Fianna Fáil promises farmers an ‘island of Ireland’ beef label
Fianna Fáil has committed to introducing ‘island of Ireland’ suckler beef label if voted into government.
Fianna Fáil Agriculture Spokesperson Éamon Ó Cuív says creating an island of Ireland suckler beef label will further promote and give premium protection for Irish beef in international markets.
O Cuiv says Fianna Fáil has consistently supported policies to enhance all-Ireland co-operation.
“In government, we will work jointly in co-operation with the Northern Ireland executive to advance this proposal as it will be mutually beneficial to all beef farmers on the island.
“We are firmly committed to ensuring that the ‘nomad’ status of Irish beef born in the West, reared in the East and South and finished and slaughtered in the North is abolished and that all beef born and bred on the island of Ireland can be sold as Irish beef,” O Cuiv said.
However, current EU consumer regulations stipulate that such nomadic Irish beef cannot be labelled with a single country of origin as cattle reared in Ireland and finished in the North not permitted to be labelled as Irish produce.
O Cuiv says this nomadic phenomenon is being exploited by processors and retailers in abusing market dominance in the food chain and issuing penalties on many farmers producing traditional Irish beef.
Fianna Fáil believes that this is not only unfair dominance in the food supply chain, but goes against the very nature of the EU Single Market.
Fianna Fail solution
To deal with this scenario, Fianna Fail proposes that an Island of Ireland label be put forward as a distinct regional geographical area, covering both jurisdictions.

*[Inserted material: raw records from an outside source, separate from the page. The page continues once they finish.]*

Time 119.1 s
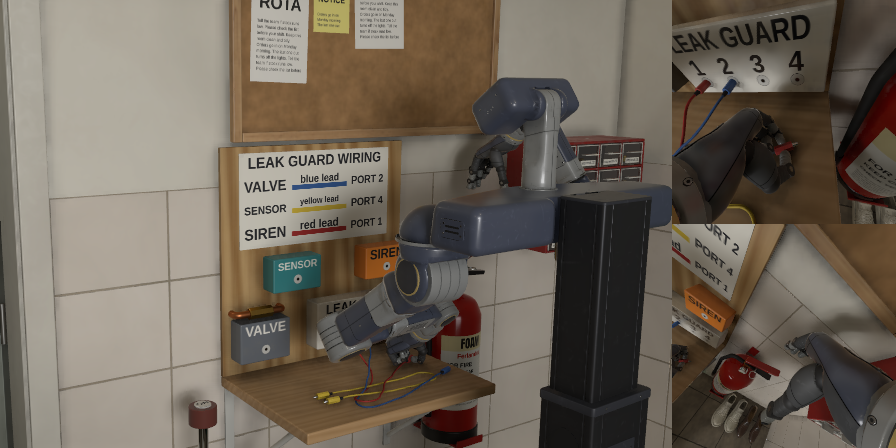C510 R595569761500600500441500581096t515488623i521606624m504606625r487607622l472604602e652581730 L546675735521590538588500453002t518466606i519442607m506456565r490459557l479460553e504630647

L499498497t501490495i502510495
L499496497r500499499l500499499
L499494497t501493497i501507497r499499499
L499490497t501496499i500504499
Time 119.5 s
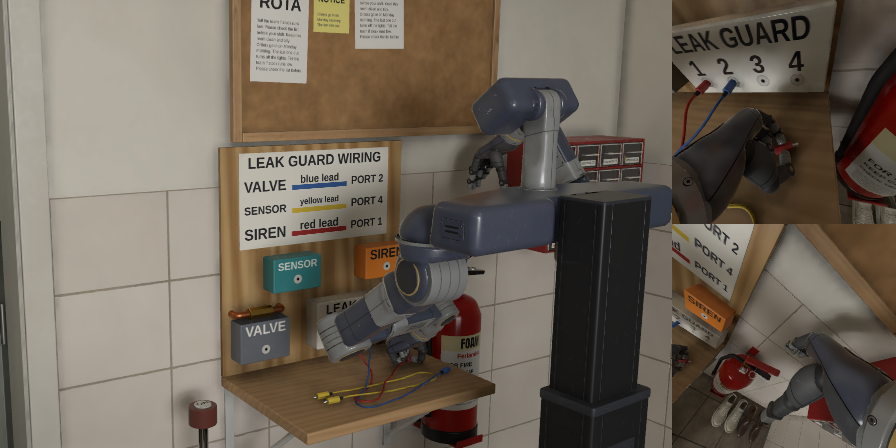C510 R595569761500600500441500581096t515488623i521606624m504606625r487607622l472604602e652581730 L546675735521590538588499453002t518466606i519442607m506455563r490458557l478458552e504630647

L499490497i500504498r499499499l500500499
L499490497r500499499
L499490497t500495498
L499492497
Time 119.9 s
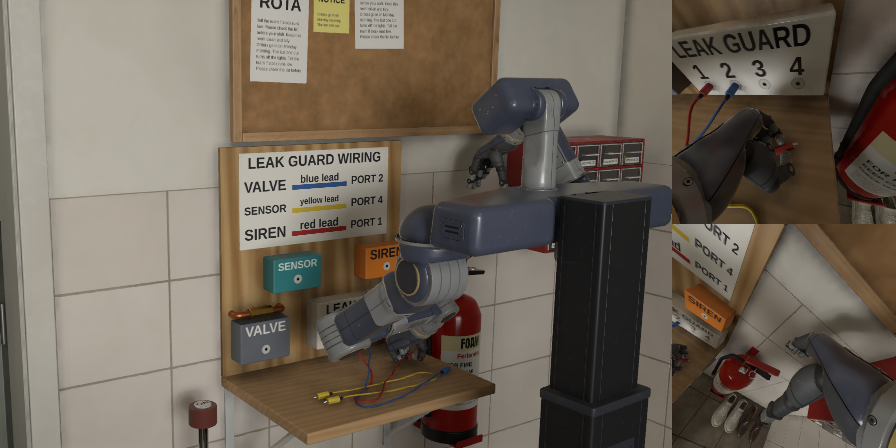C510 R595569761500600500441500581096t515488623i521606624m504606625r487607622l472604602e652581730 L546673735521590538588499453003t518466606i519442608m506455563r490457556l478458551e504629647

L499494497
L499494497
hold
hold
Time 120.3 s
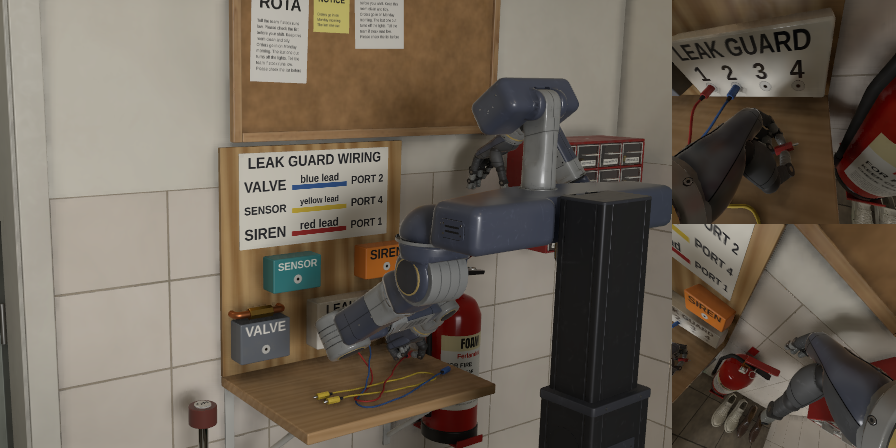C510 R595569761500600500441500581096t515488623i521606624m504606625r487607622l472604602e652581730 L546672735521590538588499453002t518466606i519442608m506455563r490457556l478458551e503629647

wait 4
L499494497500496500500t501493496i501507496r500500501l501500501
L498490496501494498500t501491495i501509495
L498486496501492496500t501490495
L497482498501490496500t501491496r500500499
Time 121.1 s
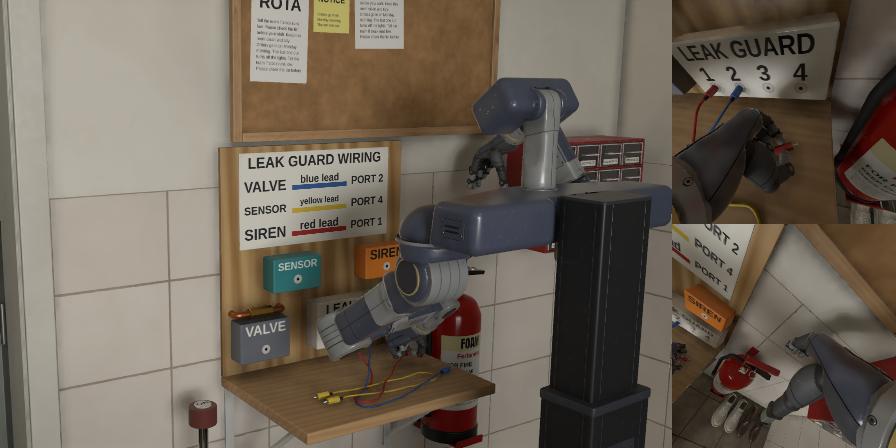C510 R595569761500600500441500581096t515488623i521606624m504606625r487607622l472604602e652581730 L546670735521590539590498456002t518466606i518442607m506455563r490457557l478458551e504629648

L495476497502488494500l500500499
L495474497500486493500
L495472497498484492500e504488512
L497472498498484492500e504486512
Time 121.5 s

“This regional approach has been successful in the UK with Scottish beef attaining a GI label, while Welsh lamb and beef have also succeeded with such regional labelling applications.
“There has been another significant development with the European Commission brokering an agreement for geographical protection for Halloumi/Hellim cheese for both jurisdictions on the island of Cyprus under an EU protected designation of origin scheme,” O Cuiv says.

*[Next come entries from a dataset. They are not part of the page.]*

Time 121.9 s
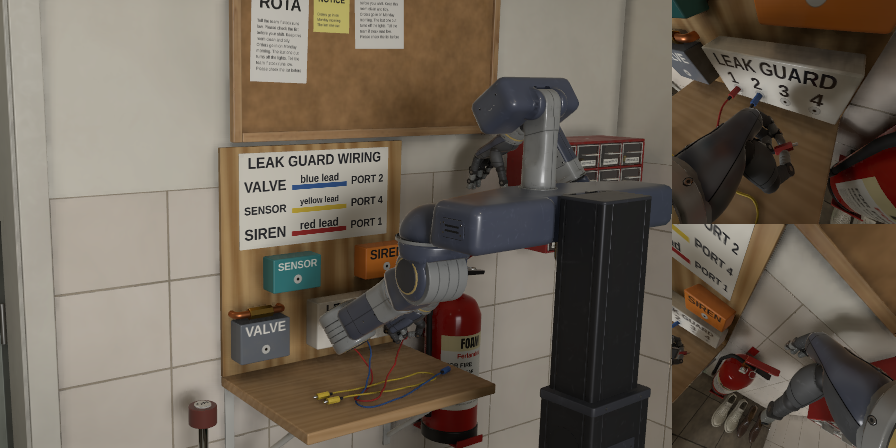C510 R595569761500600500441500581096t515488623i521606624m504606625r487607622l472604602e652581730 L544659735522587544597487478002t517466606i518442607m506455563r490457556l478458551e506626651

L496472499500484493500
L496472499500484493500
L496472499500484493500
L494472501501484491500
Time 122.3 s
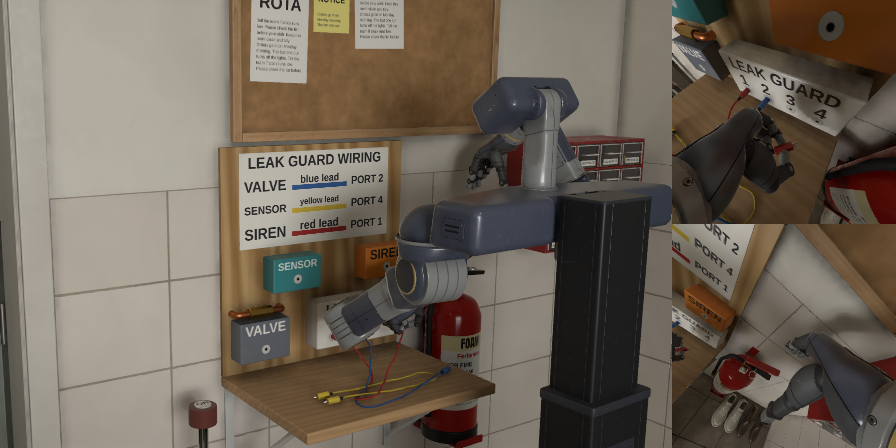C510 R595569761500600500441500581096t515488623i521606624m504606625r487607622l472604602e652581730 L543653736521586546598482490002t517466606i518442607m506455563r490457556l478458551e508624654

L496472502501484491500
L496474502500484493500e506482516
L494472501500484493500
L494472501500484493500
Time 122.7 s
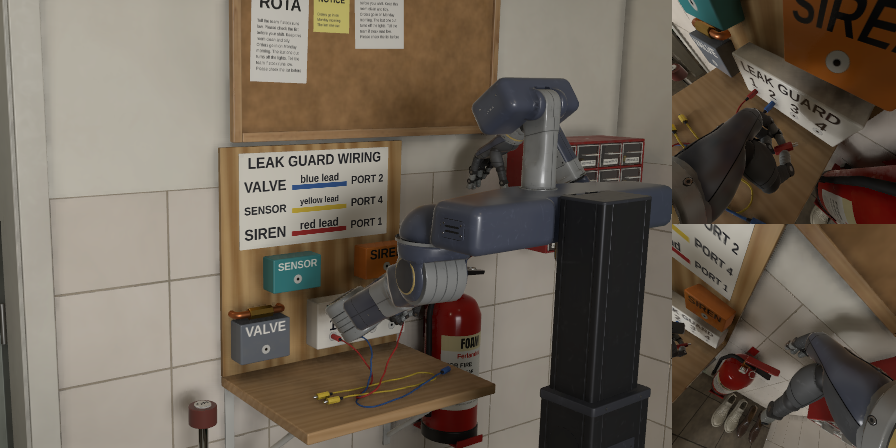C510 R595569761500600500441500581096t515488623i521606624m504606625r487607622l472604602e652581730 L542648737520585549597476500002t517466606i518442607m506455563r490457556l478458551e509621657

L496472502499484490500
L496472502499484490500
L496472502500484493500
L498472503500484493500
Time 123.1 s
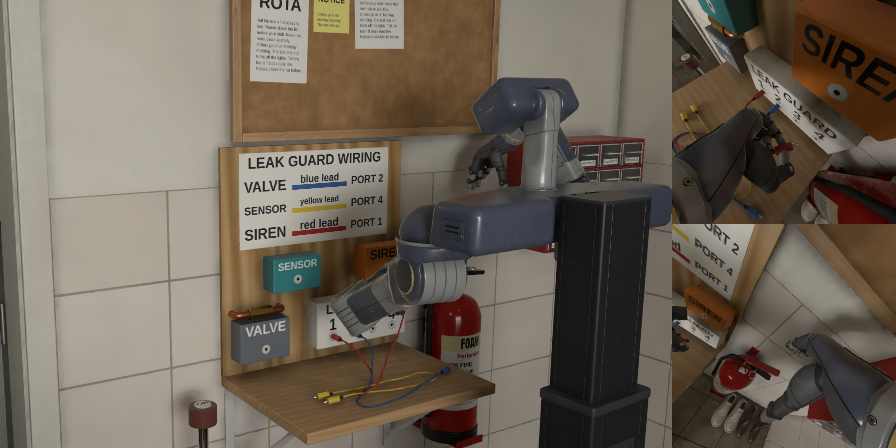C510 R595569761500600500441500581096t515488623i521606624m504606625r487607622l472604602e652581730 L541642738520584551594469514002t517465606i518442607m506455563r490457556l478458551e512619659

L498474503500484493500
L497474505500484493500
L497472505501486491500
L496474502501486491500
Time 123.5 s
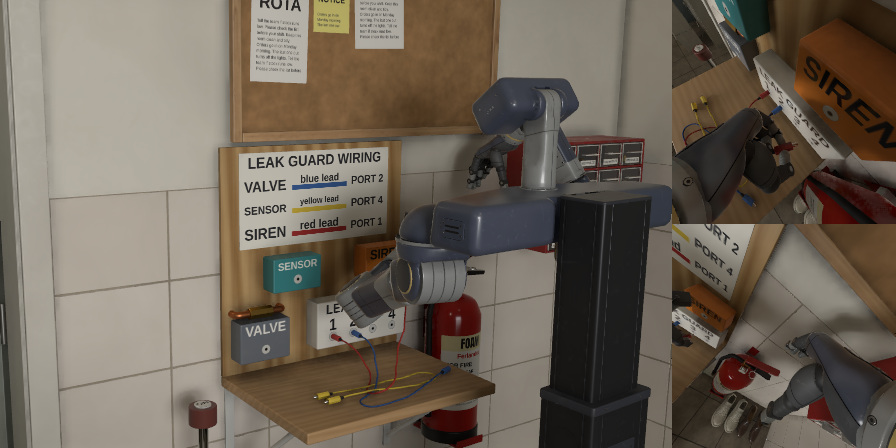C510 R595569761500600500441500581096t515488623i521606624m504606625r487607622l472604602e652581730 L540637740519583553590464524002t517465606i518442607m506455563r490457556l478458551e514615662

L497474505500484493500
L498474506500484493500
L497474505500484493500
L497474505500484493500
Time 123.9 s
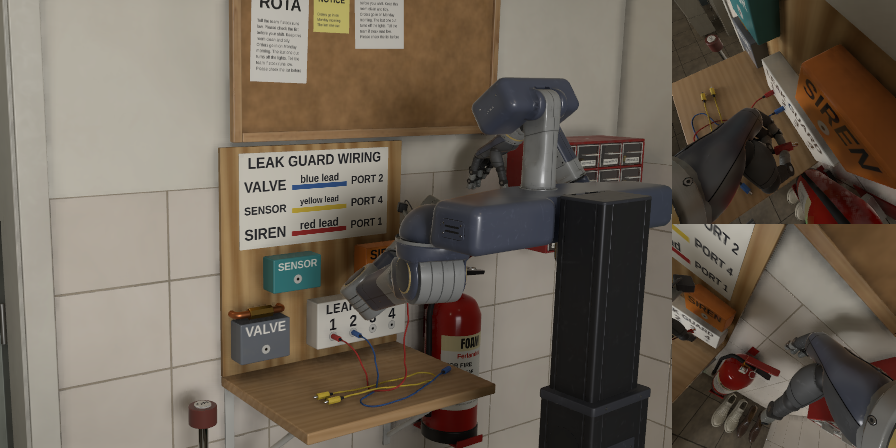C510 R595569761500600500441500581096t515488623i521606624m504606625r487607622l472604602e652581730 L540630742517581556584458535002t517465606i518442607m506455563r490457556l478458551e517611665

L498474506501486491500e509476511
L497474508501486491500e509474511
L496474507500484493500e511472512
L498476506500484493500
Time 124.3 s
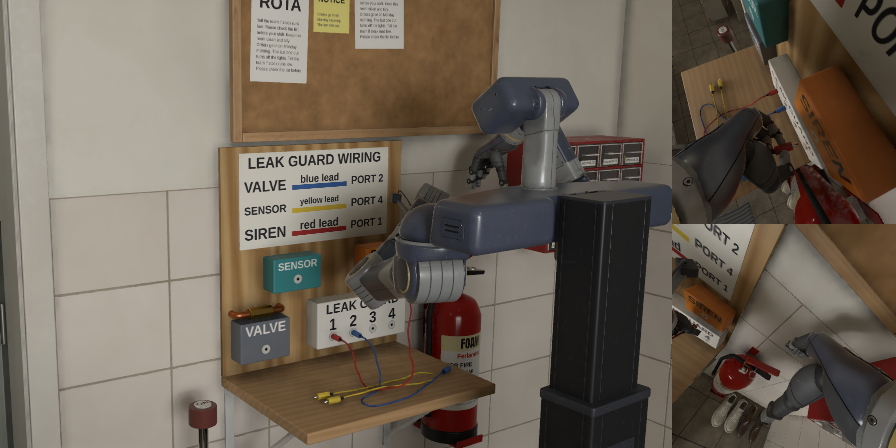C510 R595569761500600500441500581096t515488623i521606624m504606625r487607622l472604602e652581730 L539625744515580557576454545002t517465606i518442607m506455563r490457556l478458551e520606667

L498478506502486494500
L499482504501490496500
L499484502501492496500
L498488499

He says Irish beef has a long defined history on the island prior to any onset of the current political jurisdictions, with a unique low carbon, high quality grass based method of production over a common land mass.
“Through this policy measure, we are safeguarding a fairer future, improved farm profitability and ensuring beef is designated as Irish if born reared and finished on the island.”